After passing through the Royal Military Academy at Woolwich, London, he received a commission as second lieutenant in the Royal Artillery on 24 May 1781. His further commissions were dated: lieutenant, 15 May 1790; captain-lieutenant, 7 January 1795; captain, 3 December 1800; major, 24 July 1806; lieutenant-colonel, 1 February 1808; brevet colonel, 4 June 1814; regimental colonel, 11 May 1820; major-general, 27 May 1825. He served with the army under the Duke of York in Flanders in the campaigns of 1793 to 1795, taking part in the principal operations. Shortly after his return to England he went to the West Indies, and was present under Sir Ralph Abercromby at the capture of Saint Lucia in May 1796, and of Saint Vincent in June of that year. In February 1797 he sailed with Abercromby's expedition from Martinique to the Gulf of Paria, was at the capture of Trinidad on 17 February, and at the subsequent unsuccessful attempt on Puerto Rico.

Wood served with distinction in the Mediterranean from 1806 until 1808; he then went to Portugal, took part in Sir John Moore's campaign, was at the Battle of Coruña on 16 January 1809, and returned with the British army to England.

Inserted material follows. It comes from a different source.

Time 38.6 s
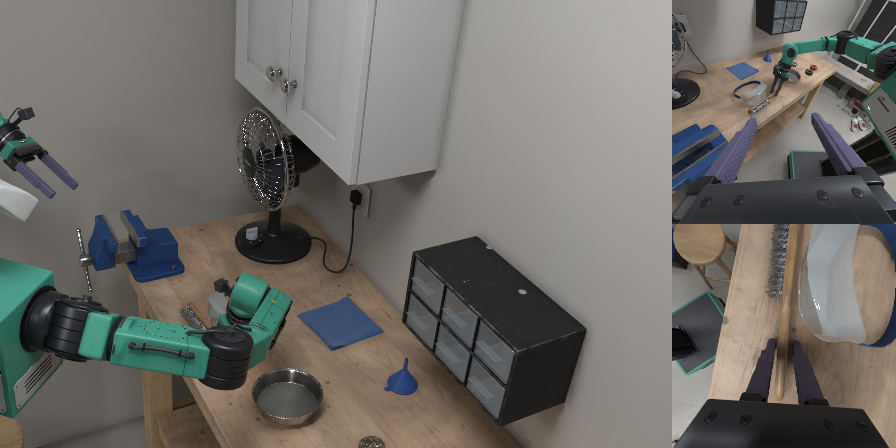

In July he was in the expedition under the Earl of Chatham to Walcheren, and was at the siege of Flushing and its capture on 14 August. He was knighted on 22 May 1812. He commanded the Royal Artillery of the army under Sir Thomas Graham (afterwards Lord Lynedoch), which co-operated with the allies in Holland and Flanders. Landing at Rotterdam in December 1813, he was at the Siege of Antwerp in January 1814, and at the action of Merxem on 13 January 1814. He was at the unsuccessful assault on Bergen op Zoom on 8 March, and the subsequent blockade of that place and of Antwerp. For his services he received brevet promotion, and was made an aide-de-camp to King George IV.

In 1815 Wood commanded the whole of the royal artillery in the Waterloo Campaign, in the battles of Quatre Bras (16 June) and of Waterloo (18 June), in the march to Paris and the operations against the fortresses of Maubeuge, Landrecy, Mariembourg, Philippeville, and Cambray, and at the entry into Paris on 7 July. For his services in this campaign Wood was mentioned in despatches, was made a Companion of the Order of the Bath (CB) on the 22 May 1812 and knighted when proxy to Sir J. C. Sherbrooke. He also received the Waterloo Medal, and was permitted to accept and wear the insignia of the fourth class of the Order of St. Vladimir (K.St.V) of Russia, the third class of the Order of Wilhelm of the Netherlands, and the knighthood of the Military Order of Maria Theresa (KMT) of Austria. The following year he was made a knight commander of the royal Royal Hanoverian Guelphic Order (KCH). He commanded the British artillery of the army of occupation in France until 1819, when he returned to England.

He was appointed Governor of Carlisle on 24 June 1825 and died in London on 22 April 1831.